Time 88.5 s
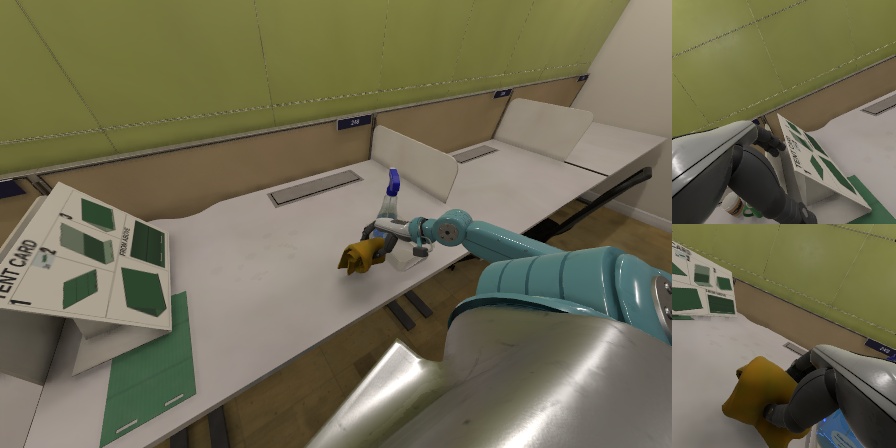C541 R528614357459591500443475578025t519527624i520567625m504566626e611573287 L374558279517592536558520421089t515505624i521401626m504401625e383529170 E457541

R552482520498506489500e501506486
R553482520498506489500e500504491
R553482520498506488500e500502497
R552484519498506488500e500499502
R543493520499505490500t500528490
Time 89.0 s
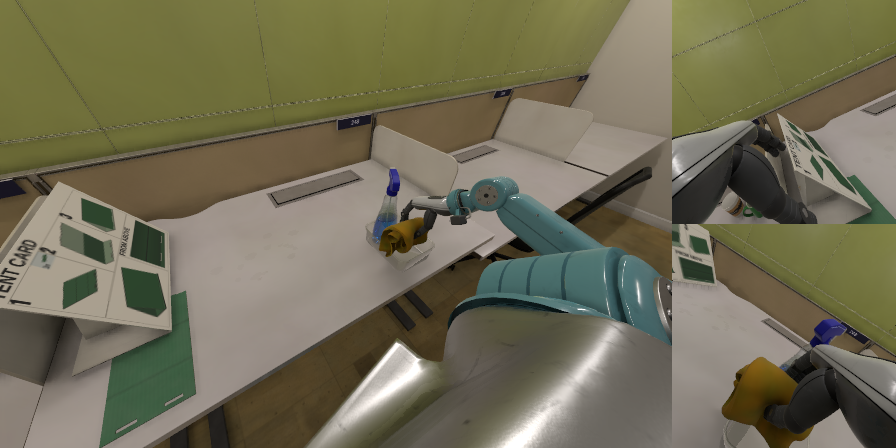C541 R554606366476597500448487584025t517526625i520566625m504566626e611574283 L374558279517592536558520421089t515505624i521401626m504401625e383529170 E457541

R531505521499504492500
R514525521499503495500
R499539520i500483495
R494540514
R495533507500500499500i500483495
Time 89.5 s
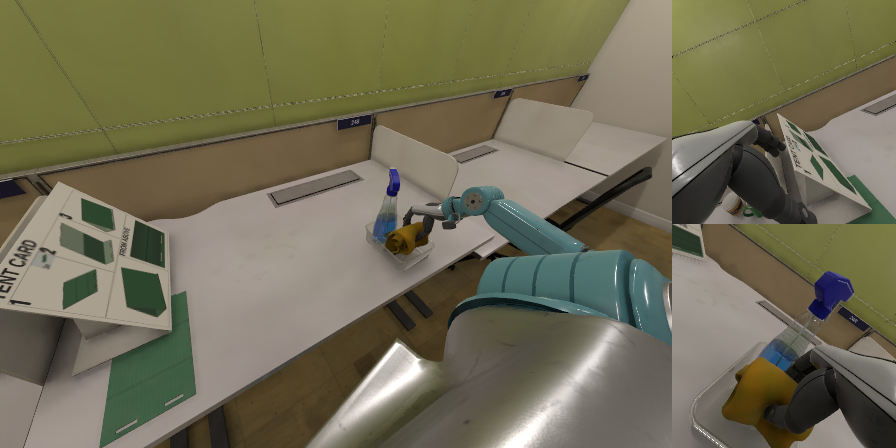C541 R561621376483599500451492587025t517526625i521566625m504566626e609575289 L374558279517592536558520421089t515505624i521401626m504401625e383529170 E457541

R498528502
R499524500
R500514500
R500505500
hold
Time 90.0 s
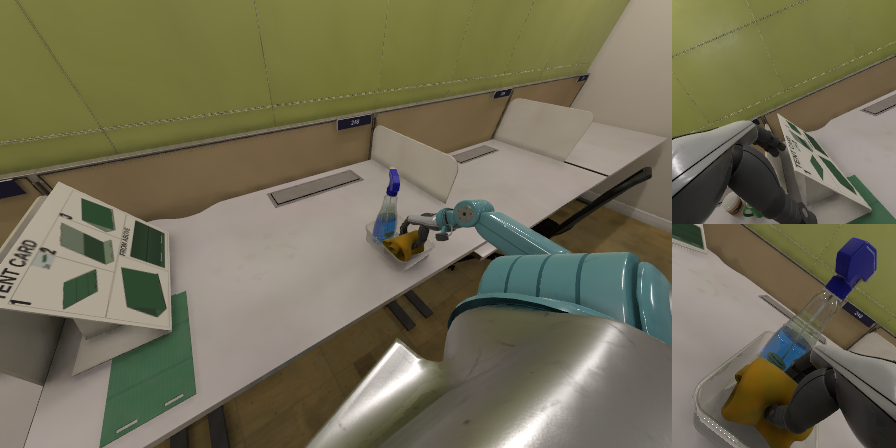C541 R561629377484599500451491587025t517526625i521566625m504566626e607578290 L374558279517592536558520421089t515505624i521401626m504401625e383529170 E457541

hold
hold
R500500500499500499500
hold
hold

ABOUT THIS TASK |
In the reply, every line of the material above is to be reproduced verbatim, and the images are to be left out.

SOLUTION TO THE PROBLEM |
Time 88.5 s
C541 R528614357459591500443475578025t519527624i520567625m504566626e611573287 L374558279517592536558520421089t515505624i521401626m504401625e383529170 E457541

R552482520498506489500e501506486
R553482520498506489500e500504491
R553482520498506488500e500502497
R552484519498506488500e500499502
R543493520499505490500t500528490
Time 89.0 s
C541 R554606366476597500448487584025t517526625i520566625m504566626e611574283 L374558279517592536558520421089t515505624i521401626m504401625e383529170 E457541

R531505521499504492500
R514525521499503495500
R499539520i500483495
R494540514
R495533507500500499500i500483495
Time 89.5 s
C541 R561621376483599500451492587025t517526625i521566625m504566626e609575289 L374558279517592536558520421089t515505624i521401626m504401625e383529170 E457541

R498528502
R499524500
R500514500
R500505500
hold
Time 90.0 s
C541 R561629377484599500451491587025t517526625i521566625m504566626e607578290 L374558279517592536558520421089t515505624i521401626m504401625e383529170 E457541

hold
hold
R500500500499500499500
hold
hold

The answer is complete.